Husband’s Alimony Obligations Reduced After Wife’s Income Was Properly Calculated
By Snyder & Sarno on September 21, 2015
After the trial court in Kaller v. Gogan determined that the husband’s alimony payments should be reduced to $175 per week, the wife appealed that decision. The appellate court sent the case back down to the trial court, asking them to explain the math that brought them to that number. The trial court based its decision on its conclusion that the wife made $12,000 in 2011, while the husband made $32,000 that year. Upon reconsideration of those numbers, the trial court further reduced the husband’s alimony to $164 per week. It said that it wanted to balance the incomes of both parties.
When the case came back up to the appellate court, it still could not figure out how the trial court calculated that the wife made $12,000 annually. The trial court then increased the husband’s weekly alimony obligations by three dollars. It noted that it used all of the wife’s paystubs to calculate her income.
After a long delay in the proceedings, the wife’s tax returns became available to calculate her actual 2011 earnings. She had nearly $3,500 in private-duty income, which changed the figures needed for the alimony calculations.
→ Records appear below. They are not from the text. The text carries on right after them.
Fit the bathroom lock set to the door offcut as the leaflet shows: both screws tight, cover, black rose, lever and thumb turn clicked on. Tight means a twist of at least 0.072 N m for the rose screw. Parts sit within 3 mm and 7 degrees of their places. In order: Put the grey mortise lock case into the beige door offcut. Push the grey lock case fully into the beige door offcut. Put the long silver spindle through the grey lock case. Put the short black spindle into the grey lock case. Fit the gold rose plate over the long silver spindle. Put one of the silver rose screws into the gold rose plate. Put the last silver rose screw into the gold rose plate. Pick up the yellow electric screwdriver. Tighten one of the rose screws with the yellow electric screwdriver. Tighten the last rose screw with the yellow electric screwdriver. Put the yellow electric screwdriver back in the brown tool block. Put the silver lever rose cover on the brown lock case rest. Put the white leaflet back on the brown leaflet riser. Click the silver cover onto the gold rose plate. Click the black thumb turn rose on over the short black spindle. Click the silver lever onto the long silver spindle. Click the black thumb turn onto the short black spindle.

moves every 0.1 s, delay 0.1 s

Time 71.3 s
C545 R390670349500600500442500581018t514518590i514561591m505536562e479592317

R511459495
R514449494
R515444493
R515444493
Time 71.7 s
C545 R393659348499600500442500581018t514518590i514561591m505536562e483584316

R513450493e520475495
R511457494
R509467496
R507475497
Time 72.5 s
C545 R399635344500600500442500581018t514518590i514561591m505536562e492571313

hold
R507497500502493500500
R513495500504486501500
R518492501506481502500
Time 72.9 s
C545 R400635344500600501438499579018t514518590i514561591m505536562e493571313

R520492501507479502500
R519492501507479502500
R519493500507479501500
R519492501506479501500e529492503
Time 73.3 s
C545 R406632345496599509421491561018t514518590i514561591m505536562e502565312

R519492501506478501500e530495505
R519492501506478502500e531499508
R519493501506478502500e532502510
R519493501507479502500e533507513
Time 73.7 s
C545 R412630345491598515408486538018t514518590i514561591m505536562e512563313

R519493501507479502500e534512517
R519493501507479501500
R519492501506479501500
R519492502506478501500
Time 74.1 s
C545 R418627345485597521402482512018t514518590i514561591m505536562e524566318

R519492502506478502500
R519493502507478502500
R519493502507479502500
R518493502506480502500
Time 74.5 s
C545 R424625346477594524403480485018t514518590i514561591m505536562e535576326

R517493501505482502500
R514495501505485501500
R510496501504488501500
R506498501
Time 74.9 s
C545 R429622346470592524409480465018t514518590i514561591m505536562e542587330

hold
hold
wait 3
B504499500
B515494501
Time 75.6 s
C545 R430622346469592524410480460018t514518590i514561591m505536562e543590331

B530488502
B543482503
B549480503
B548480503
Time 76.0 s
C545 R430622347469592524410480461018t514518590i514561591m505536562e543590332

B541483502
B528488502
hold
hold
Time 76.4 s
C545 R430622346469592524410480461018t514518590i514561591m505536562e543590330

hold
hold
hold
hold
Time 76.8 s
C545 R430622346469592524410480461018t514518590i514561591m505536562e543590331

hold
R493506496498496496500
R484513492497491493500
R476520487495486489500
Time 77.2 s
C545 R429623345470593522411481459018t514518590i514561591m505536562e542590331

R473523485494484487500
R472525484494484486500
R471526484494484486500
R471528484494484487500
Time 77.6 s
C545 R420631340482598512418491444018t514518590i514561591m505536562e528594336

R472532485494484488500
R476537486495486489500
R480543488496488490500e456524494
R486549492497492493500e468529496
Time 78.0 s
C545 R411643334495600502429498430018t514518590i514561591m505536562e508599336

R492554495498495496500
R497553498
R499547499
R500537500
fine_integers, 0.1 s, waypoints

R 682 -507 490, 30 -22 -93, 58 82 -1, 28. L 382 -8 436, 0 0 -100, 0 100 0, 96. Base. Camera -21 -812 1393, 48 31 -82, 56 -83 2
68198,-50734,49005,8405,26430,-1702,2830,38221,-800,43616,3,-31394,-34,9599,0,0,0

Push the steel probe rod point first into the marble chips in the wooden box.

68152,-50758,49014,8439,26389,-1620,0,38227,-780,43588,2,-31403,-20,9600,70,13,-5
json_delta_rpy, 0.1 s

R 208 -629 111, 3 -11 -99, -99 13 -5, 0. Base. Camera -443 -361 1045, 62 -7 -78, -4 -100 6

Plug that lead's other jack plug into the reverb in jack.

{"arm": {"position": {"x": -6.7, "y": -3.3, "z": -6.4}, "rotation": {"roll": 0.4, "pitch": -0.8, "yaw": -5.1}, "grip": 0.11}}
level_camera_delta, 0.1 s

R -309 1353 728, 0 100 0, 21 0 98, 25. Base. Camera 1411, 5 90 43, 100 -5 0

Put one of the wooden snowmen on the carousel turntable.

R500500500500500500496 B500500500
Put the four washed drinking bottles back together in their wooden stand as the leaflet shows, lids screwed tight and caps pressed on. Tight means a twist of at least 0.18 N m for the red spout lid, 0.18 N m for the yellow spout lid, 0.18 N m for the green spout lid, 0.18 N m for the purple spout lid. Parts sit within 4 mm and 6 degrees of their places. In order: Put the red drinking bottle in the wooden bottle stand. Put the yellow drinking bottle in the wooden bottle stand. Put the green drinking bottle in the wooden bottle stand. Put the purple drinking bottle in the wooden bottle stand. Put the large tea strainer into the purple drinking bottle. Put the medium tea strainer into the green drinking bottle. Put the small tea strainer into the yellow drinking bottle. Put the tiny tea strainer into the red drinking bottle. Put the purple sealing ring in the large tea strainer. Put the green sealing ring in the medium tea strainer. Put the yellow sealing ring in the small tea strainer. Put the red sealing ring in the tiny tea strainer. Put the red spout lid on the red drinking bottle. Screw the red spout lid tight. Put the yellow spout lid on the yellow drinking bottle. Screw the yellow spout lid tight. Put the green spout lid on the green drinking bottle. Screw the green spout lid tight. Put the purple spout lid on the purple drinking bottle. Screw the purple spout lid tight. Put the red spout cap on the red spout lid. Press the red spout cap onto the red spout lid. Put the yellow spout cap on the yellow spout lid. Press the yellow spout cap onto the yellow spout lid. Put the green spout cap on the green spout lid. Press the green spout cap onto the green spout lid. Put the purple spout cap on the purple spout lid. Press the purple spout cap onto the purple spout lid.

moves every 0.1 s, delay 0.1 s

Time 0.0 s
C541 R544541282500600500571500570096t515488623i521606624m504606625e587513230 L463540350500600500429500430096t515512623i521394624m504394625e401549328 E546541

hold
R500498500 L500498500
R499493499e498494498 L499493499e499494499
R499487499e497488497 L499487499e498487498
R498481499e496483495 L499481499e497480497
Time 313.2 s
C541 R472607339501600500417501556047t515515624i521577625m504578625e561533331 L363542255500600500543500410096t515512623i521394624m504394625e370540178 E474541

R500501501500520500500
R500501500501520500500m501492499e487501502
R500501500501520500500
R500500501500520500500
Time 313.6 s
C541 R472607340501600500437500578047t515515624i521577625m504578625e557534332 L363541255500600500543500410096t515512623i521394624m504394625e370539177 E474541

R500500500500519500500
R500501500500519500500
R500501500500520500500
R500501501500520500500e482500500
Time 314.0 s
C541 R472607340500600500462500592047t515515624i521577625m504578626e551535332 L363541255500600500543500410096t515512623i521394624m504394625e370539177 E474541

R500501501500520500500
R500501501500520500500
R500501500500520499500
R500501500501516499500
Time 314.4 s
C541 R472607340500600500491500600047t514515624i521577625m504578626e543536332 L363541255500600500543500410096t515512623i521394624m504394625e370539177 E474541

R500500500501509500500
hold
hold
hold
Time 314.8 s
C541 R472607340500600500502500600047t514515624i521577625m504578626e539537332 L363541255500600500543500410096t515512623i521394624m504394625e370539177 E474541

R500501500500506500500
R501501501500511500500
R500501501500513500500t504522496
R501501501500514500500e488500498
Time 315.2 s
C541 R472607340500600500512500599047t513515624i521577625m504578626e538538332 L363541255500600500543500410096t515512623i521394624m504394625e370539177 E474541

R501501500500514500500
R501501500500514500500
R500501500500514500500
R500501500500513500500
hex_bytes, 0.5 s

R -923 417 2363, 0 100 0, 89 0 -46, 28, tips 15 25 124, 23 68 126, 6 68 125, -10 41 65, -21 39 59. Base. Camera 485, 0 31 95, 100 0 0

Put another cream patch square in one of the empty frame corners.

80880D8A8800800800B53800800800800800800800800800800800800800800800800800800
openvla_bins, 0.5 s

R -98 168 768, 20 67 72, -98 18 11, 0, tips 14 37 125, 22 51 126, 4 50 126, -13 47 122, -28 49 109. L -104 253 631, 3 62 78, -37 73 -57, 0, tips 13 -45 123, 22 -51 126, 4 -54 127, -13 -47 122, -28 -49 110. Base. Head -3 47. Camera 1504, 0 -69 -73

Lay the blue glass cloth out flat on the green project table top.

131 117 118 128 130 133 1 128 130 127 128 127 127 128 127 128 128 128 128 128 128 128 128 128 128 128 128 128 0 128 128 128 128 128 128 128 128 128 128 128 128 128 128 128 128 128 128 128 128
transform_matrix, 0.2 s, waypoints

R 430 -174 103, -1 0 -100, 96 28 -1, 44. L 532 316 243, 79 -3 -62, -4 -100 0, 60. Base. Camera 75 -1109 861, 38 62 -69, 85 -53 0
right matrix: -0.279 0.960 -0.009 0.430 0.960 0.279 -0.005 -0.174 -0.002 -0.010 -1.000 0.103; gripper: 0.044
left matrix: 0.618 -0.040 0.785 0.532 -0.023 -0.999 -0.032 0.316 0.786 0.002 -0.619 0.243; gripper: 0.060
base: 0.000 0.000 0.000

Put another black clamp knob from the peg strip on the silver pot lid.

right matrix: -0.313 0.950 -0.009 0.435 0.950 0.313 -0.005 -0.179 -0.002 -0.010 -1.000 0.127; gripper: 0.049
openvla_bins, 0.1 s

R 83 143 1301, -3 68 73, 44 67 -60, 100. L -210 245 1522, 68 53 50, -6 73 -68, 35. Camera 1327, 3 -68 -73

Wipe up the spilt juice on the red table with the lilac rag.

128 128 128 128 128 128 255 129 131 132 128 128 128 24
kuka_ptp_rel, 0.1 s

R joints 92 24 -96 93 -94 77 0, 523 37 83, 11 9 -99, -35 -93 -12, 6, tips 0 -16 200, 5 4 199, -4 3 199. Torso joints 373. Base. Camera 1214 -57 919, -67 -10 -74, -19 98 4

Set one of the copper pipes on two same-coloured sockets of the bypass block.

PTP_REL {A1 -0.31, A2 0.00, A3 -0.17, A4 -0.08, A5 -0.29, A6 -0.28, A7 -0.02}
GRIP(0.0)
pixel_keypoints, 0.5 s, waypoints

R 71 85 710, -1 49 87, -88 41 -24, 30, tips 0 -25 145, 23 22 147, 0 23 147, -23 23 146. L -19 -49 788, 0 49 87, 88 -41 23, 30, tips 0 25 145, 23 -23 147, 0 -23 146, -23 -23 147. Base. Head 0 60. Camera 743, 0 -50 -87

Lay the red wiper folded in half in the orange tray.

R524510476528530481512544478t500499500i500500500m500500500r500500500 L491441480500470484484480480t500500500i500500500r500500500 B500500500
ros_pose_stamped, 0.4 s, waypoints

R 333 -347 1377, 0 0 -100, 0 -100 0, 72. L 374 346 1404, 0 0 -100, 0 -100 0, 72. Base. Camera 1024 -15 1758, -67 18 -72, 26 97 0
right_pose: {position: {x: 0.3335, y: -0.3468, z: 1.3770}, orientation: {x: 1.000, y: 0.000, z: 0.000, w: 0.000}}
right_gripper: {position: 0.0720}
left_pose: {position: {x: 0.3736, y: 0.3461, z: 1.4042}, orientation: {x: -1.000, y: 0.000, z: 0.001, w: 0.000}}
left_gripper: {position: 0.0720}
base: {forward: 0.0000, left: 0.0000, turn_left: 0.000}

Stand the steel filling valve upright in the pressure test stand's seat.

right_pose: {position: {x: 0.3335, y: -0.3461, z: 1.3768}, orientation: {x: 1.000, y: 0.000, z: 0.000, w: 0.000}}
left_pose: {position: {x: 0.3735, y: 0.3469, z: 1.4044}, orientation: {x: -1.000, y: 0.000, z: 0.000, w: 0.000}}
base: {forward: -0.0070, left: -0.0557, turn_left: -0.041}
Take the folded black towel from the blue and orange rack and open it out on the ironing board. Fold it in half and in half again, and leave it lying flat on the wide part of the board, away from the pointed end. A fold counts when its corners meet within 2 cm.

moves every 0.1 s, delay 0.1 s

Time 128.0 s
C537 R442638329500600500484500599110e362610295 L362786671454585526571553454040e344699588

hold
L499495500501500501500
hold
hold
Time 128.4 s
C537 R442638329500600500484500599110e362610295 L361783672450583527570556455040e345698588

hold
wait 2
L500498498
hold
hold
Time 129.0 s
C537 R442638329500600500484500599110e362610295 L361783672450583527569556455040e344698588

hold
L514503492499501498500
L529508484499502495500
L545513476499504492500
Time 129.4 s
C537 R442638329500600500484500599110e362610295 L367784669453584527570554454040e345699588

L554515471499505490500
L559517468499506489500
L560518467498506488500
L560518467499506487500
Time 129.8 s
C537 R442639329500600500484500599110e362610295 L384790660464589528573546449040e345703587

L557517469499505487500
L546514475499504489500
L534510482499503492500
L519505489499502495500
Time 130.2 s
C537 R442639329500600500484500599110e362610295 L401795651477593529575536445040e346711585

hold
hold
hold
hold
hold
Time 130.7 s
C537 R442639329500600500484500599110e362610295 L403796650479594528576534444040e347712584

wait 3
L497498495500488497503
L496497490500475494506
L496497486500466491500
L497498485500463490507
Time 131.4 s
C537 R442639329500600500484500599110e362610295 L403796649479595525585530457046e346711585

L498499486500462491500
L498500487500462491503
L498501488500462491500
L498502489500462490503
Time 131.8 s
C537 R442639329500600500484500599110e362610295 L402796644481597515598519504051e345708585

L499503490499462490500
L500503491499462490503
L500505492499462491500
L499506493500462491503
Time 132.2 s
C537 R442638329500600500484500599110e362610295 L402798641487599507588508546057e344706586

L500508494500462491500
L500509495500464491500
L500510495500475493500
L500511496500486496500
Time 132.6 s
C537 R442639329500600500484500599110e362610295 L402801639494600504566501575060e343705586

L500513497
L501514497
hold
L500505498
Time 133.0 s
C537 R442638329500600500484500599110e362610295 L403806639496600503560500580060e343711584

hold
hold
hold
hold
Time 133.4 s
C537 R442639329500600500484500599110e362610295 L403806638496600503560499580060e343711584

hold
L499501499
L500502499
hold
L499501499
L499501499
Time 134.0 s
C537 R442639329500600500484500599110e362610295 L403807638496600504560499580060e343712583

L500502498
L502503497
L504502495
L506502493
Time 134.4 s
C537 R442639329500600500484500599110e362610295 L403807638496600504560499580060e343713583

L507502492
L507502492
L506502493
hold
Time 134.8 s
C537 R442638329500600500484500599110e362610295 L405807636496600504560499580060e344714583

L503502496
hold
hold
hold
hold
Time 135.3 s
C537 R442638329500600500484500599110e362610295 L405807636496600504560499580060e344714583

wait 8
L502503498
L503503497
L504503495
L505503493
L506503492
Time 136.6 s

The trial court still felt that $167 per week was the appropriate alimony.
The husband argued that the trial court did not consider the wife’s short-term disability payments, social security benefits, dividends, and Medicaid benefits in its calculation of her income. Using the trial court’s conclusion that both parties should be put in financial equipoise based on their 2011 earnings, the appellate court agreed with the husband that the wife’s income had been miscalculated. The trial court should have included her disability payments and dividends, the appellate court said. However, her social security and Medicaid payments did not need to be factored in.
This miscalculation was not inconsequential. By including the correct earnings in the wife’s income, the husband’s alimony payments were reduced to $132 per week. The appellate court ordered the trial court to implement an order in accordance with its decision. Since the case had already dragged on for so long, the appellate court attempted to save time and money by not allowing the trial court to change the calculations yet again.